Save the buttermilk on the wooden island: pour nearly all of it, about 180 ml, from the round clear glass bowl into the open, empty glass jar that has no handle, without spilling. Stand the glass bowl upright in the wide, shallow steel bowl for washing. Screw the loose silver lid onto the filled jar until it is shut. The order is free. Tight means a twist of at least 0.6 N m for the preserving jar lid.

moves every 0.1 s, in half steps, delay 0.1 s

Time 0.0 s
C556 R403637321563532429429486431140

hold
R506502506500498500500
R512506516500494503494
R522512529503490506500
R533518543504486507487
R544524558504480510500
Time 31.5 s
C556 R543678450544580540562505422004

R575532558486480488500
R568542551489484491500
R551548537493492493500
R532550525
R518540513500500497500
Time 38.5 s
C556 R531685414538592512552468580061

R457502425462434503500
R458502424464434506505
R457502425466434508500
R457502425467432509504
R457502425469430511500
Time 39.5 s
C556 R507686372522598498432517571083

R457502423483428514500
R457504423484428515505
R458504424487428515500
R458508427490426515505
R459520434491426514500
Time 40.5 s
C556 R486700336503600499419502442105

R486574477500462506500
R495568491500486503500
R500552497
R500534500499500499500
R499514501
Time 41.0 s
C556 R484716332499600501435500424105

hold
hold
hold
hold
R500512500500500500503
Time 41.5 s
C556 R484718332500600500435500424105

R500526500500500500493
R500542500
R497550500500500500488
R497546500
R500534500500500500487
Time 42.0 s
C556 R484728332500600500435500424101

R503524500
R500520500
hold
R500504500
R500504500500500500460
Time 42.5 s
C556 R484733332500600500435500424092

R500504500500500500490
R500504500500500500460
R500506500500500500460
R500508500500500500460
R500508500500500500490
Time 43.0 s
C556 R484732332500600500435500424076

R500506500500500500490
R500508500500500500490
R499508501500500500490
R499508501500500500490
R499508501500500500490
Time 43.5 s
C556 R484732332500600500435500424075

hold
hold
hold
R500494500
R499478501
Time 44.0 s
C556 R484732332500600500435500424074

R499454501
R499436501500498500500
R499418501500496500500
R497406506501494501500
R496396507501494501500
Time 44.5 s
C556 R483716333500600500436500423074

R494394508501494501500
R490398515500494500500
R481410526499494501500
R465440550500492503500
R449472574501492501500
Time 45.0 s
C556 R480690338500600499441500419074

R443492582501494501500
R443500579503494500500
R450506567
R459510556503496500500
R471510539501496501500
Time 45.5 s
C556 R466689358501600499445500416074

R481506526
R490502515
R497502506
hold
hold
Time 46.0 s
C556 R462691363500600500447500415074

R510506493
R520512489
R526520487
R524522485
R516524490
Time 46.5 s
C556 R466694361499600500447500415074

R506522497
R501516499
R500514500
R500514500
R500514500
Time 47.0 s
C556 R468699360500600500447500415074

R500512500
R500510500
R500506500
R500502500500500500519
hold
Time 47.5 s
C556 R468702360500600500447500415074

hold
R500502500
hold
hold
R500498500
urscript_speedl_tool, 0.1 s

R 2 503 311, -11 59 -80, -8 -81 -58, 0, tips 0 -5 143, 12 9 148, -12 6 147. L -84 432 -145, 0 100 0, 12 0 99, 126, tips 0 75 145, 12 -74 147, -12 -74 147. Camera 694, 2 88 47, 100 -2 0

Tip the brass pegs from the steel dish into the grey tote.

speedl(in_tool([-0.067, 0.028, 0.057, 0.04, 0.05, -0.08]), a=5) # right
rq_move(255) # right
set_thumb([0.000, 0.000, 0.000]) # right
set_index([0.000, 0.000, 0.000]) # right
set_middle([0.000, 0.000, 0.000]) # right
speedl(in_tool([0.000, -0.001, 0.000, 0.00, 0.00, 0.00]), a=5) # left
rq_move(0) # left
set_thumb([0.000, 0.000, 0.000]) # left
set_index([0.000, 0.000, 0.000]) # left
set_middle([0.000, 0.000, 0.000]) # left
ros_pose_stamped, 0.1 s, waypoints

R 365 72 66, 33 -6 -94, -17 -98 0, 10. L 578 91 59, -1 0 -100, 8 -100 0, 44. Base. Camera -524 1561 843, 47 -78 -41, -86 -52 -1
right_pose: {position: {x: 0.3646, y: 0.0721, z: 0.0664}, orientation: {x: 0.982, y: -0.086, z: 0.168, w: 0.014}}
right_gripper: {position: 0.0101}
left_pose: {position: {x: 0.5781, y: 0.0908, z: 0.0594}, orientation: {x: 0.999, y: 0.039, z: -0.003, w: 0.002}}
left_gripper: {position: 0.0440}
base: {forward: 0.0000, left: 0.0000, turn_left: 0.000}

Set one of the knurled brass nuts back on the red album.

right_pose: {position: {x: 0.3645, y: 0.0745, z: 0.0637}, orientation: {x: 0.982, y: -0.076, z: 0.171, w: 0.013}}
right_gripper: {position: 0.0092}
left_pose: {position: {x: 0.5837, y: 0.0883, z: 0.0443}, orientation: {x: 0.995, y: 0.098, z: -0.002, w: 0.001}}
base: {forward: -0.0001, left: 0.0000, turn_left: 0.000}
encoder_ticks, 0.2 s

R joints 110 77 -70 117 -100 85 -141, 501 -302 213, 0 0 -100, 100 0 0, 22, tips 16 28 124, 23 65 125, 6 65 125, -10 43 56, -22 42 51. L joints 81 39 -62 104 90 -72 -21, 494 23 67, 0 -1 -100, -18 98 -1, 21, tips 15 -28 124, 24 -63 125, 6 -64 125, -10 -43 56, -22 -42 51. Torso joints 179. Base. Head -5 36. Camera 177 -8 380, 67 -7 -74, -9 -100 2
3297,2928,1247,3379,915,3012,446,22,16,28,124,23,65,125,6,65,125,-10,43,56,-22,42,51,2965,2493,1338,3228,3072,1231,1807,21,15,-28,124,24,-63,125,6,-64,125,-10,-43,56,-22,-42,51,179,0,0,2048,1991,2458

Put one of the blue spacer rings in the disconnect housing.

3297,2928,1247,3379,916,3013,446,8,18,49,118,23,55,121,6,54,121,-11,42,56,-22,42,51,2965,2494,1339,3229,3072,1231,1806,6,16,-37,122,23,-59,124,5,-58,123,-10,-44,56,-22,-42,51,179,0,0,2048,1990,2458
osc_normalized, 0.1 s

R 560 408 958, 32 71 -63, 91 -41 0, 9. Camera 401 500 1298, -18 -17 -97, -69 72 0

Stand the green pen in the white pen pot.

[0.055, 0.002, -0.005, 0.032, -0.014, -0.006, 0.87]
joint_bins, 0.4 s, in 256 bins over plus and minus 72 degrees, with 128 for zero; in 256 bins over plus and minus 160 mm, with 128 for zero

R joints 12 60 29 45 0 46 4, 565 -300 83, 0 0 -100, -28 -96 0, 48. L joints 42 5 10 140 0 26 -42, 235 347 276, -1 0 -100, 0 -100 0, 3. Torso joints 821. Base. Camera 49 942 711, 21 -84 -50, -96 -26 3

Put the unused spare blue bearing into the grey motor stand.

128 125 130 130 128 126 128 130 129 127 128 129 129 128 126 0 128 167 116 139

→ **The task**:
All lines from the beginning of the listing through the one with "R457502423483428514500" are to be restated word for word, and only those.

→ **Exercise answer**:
Save the buttermilk on the wooden island: pour nearly all of it, about 180 ml, from the round clear glass bowl into the open, empty glass jar that has no handle, without spilling. Stand the glass bowl upright in the wide, shallow steel bowl for washing. Screw the loose silver lid onto the filled jar until it is shut. The order is free. Tight means a twist of at least 0.6 N m for the preserving jar lid.

moves every 0.1 s, in half steps, delay 0.1 s

Time 0.0 s
C556 R403637321563532429429486431140

hold
R506502506500498500500
R512506516500494503494
R522512529503490506500
R533518543504486507487
R544524558504480510500
Time 31.5 s
C556 R543678450544580540562505422004

R575532558486480488500
R568542551489484491500
R551548537493492493500
R532550525
R518540513500500497500
Time 38.5 s
C556 R531685414538592512552468580061

R457502425462434503500
R458502424464434506505
R457502425466434508500
R457502425467432509504
R457502425469430511500
Time 39.5 s
C556 R507686372522598498432517571083

R457502423483428514500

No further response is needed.